Я всегда принимал во внимание их пожелания. Был один пациент, который получал небольшие выплаты по страховке с работы, поэтому я пошёл и купил ему компьютер. Никто не верил, что я это сделал. Этот парень не принимал лекарства регулярно, и все на него уже давно махнули рукой, считая, что он не сможет пользоваться компьютером или даже понять, что за штука перед ним. Но они недооценивали его. Может, он и был болен, но при этом умён. Он работал в магазине по продаже велосипедов, а до этого механиком. У него имелась семья. И он любил свой компьютер. Он снова почувствовать себя человеком.
В то время у меня был абонемент в спортзале в центре города, и я записал туда двух парней. Я подумал, что возможно, занятия пойдут им на пользу. Они могли бы научиться жить в режиме, контролировать свою жизнь и что-то в ней изменить. У них могла появиться хоть какая-то надежда на будущее.
Мне нравилось работать лично с этими ребятами. Я возил их в спортзал, мы катались на баллонах по маленькой речке, которая текла через город. Мне нравилось такое общение с ними. А законно ли это было? Не знаю. Во всяком случае, в моей должностной инструкции ничего об этом не говорилось. Я просто хотел дать им всё лучшее. Если бы я был пациентом, то, скорее всего, именно этого мне бы хотелось. Если бы мой психолог давал мне выбор между катанием на баллонах или посещением групповых встреч и приёмом лекарств, можете догадаться, каким бы оказался мой выбор, особенно, если тебе двадцать три года.
Я пытался сделать что-то другое для этих ребят, так же, как и обучить их жизненным навыкам. Если бы я взял их на реку Дешутес, может быть, в следующий раз они собрались бы вместе и сделали бы это самостоятельно. Все другие обращались с ними, как с больными, говоря им принимать таблетки и ходить на консультации.
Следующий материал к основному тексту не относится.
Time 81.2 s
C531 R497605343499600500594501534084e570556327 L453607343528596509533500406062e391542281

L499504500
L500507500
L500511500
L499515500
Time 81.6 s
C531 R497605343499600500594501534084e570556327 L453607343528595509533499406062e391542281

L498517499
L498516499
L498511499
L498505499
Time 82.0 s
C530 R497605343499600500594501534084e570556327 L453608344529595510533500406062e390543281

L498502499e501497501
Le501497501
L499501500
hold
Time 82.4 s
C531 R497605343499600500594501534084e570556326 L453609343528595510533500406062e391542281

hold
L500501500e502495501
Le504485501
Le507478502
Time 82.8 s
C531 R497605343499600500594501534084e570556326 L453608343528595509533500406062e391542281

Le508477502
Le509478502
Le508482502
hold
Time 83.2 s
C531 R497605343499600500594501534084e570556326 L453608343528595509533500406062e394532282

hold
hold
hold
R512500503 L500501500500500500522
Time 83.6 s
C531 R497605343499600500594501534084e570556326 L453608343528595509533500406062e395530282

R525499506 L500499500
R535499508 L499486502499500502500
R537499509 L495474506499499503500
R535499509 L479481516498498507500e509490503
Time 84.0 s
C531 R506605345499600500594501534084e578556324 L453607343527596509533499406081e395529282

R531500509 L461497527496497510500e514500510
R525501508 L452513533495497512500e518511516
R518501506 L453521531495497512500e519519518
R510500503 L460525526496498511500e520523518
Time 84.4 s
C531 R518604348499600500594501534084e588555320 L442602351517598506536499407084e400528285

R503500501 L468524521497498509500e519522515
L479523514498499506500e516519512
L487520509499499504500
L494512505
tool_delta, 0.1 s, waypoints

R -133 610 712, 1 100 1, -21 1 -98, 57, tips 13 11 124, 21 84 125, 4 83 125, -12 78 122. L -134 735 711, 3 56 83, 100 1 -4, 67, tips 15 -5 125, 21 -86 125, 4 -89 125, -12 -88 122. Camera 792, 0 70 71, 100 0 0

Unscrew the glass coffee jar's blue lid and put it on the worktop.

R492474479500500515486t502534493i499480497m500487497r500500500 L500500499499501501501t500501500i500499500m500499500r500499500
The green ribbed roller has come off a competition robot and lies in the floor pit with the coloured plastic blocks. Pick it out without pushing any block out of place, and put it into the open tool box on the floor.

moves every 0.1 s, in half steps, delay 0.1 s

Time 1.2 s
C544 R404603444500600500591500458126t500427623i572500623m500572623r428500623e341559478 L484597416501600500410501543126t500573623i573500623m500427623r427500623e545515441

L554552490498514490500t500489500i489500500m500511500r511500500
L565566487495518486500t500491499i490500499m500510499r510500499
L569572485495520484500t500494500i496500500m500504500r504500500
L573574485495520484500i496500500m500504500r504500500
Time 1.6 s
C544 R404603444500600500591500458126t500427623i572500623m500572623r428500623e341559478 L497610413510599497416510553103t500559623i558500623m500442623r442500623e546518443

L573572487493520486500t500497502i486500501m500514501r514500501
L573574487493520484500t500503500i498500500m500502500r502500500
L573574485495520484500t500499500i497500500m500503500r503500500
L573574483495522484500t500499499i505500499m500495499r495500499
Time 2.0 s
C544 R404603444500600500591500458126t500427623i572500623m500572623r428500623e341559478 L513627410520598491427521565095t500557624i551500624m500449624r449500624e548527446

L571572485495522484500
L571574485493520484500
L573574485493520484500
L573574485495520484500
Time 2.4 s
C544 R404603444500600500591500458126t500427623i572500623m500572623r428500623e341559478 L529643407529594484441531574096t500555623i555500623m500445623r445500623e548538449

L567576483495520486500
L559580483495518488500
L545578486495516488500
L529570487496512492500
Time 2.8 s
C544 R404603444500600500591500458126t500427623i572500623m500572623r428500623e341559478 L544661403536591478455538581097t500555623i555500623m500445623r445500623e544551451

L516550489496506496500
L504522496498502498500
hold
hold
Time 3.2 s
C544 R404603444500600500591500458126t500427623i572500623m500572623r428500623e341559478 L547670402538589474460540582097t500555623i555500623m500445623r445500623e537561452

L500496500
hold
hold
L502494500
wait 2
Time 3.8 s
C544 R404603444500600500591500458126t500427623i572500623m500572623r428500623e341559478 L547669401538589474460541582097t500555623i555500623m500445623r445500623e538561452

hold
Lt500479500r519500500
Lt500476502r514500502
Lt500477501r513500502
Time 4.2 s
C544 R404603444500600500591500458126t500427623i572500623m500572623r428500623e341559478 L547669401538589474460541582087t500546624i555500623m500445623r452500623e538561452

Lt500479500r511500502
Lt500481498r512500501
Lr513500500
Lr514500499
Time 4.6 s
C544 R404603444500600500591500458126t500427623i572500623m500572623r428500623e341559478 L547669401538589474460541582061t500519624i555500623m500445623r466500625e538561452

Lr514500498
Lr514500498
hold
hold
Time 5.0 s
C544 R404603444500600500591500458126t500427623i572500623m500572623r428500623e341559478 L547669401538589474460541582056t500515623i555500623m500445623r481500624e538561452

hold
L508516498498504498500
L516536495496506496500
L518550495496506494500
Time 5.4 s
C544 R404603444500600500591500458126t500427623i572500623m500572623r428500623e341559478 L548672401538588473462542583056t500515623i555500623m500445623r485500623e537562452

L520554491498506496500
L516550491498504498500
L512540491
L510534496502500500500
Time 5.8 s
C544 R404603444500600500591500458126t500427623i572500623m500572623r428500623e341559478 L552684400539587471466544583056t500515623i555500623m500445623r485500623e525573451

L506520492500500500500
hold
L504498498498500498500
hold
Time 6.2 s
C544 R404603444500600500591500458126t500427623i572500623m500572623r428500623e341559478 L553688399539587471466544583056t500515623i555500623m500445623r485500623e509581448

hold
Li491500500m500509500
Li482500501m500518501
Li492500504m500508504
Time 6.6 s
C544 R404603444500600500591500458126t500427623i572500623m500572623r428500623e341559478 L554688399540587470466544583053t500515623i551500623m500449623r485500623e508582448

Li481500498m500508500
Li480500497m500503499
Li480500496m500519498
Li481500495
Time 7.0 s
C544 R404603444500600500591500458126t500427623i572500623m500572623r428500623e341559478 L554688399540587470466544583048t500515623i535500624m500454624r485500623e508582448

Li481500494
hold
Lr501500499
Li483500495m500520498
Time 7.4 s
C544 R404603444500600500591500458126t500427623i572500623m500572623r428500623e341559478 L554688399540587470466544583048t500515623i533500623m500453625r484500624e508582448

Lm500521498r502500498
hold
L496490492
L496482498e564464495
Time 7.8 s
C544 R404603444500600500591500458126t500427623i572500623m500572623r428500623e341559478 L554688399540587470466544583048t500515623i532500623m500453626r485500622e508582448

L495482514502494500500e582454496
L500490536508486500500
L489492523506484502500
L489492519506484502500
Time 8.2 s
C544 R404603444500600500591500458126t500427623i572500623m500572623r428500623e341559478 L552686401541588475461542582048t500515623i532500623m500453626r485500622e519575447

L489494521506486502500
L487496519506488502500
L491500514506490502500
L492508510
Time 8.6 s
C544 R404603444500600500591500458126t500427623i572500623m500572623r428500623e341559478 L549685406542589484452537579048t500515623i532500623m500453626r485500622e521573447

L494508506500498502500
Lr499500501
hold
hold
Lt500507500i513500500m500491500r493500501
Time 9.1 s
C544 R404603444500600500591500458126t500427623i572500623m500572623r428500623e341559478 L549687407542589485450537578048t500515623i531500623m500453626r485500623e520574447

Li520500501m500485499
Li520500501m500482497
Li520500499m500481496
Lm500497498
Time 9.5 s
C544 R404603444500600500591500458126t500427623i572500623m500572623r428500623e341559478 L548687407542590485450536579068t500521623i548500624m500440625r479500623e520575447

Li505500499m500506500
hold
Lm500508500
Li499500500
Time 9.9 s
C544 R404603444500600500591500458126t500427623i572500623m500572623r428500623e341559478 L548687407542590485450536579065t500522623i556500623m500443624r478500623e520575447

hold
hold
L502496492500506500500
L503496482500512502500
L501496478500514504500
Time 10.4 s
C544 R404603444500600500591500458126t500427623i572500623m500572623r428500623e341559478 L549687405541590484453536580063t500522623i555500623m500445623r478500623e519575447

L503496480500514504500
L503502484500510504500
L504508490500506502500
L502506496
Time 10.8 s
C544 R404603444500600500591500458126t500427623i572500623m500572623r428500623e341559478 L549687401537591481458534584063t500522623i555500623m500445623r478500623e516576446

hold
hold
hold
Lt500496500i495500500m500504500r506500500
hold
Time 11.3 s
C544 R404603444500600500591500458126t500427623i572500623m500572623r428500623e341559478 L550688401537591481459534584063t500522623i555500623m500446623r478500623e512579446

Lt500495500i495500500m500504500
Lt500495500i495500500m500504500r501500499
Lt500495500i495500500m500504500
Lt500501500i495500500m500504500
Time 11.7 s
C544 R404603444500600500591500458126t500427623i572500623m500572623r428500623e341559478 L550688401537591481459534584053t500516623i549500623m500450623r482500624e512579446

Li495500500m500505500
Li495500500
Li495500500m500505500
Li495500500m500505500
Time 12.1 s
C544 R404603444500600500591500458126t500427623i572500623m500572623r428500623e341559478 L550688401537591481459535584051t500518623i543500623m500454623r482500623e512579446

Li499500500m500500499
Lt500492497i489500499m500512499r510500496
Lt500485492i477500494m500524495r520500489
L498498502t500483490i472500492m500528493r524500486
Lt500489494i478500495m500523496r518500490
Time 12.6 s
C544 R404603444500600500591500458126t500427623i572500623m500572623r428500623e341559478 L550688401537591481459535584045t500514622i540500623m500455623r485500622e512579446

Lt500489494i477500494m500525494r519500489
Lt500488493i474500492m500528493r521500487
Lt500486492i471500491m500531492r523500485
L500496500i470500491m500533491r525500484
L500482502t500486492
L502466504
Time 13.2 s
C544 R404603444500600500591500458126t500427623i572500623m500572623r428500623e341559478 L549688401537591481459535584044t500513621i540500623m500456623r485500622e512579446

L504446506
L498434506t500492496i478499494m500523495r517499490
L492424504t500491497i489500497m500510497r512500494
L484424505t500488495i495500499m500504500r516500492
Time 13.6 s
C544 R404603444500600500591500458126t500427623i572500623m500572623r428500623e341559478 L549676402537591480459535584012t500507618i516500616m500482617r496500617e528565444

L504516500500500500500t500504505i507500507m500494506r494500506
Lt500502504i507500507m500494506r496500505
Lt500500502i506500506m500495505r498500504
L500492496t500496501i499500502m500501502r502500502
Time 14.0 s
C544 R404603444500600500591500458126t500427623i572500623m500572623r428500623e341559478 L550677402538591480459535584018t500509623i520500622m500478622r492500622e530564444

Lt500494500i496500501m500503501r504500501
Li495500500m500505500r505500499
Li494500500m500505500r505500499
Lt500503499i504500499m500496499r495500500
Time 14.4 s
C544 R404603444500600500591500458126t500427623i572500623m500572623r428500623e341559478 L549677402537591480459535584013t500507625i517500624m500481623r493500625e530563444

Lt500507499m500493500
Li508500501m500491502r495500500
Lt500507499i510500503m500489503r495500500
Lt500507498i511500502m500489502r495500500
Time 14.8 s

А как насчёт настоящей жизни?
Акцент ставился на то, чтобы пациенты смогли находиться в обществе: знали, что есть место, где они могут остановиться, что они не нарушают закон, могли бы принимать лекарства, получать деньги и не оказывались в больнице. Если всё шло по плану, то тебя считали классным специалистом. Но это существование, а не жизнь. В этом большая разница. Да, всё это очень важно, но в результате получается нуль, потому что человек просто сидит в квартире и гниёт.
Как я и говорил, такая работа была не каждому по плечу, иногда она могла даже привести к депрессии. Например, как-то я навещал одного парня, госпитализированного за членовредительство. Он очень сильно порезал себя ножом из-за того, что стыдился своего тела. Это было грустное зрелище.